Álvaro Bretal nació en La Plata, Buenos Aires, en 1987. Estudió las carreras de Licenciatura y Profesorado de Sociología (FaHCE-UNLP). Es director editorial de Taipei. Escribió para publicaciones como La vida útil, PulsiónDétour, La Cueva de ChauvetTierra en trance, Caligari, LetercermondeVinilos RotosindieHearts, y los fanzines del Cineclub TYÖ. Colaboró en la edición del libro La imagen primigenia (Malisia, 2016), coeditó Giallo.

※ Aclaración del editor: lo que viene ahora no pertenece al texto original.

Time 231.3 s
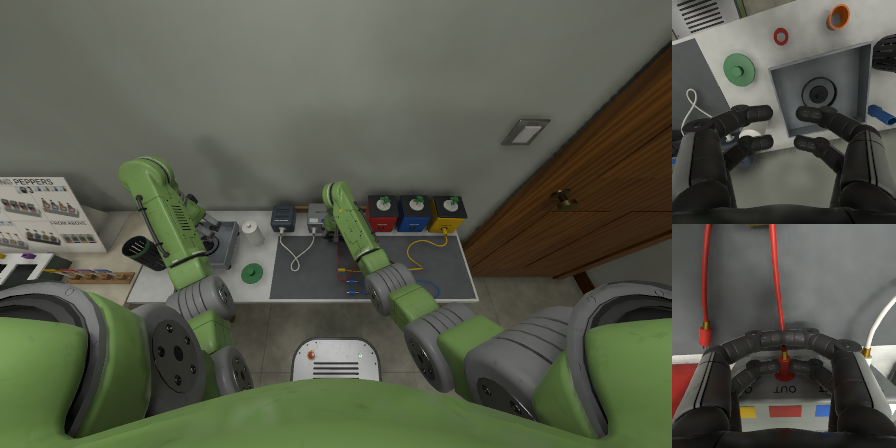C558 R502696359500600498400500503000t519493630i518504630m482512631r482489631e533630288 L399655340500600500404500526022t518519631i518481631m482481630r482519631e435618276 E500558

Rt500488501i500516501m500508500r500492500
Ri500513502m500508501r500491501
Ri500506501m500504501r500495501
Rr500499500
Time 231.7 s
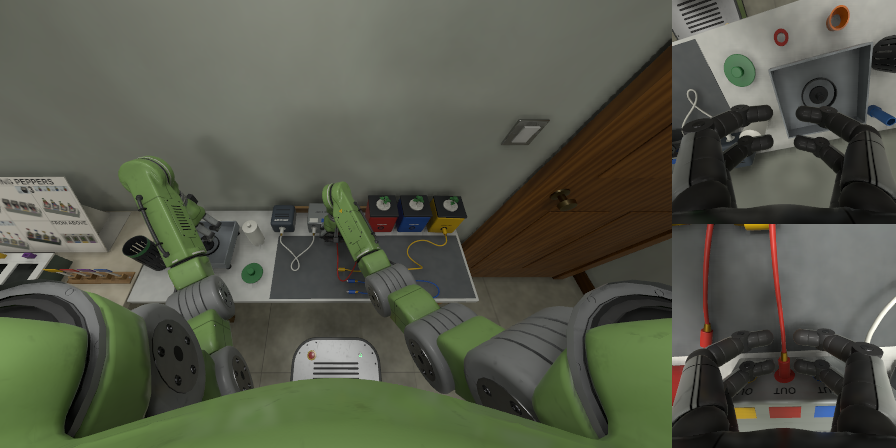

Crimen, sexualidad y estilo en el cine de género italiano (Editorial Rutemberg, 2019) y Mumblecore. Exploraciones sobre el cine independiente norteamericano (Taipei Libros, 2023), y editó Paisajes opacos. Sobre las nubes en el cine (Taipei Libros, 2022). Participó con artículos en los libros Pull My Daisy y otras experimentaciones. La Generación Beat y el cine (2022; ed: Matías Carnevale); Cuadernos de crítica 01. Un nuevo mapa latinoamericano (2019), editado por el Festival Internacional de Cine de Mar del Plata; Cine argentino: hechos, gente, películas (2024; ed: Fernando Martín Peña); y Una historia del cine documental argentino (en edición). Dicta talleres y cursos sobre historia, teoría y crítica cinematográfica. Se desempeñó como redactor de catálogo en el Festival Internacional de Cine de Mar del Plata. Actualmente colabora con el Festival Internacional de Cine de La Plata Festifreak. Contacto: alvarobretal1987@gmail.com.

2 Comments

  • Excelente nota, inflamada a la vez por el amor a Dylan y al cine que no obedece a la narrativa cómoda. No vi la película, pero ahora la vería tratando de leer en ella estas puntualizaciones. La crítica como invitación y apertura. Felicitaciones!

  • ¡Muchas gracias, Román! Traté de hacerle un poco de justicia al pobre Dylan, aunque entiendo que la película está pensando en muchas otras cosas antes que en su obra. Un abrazo grande.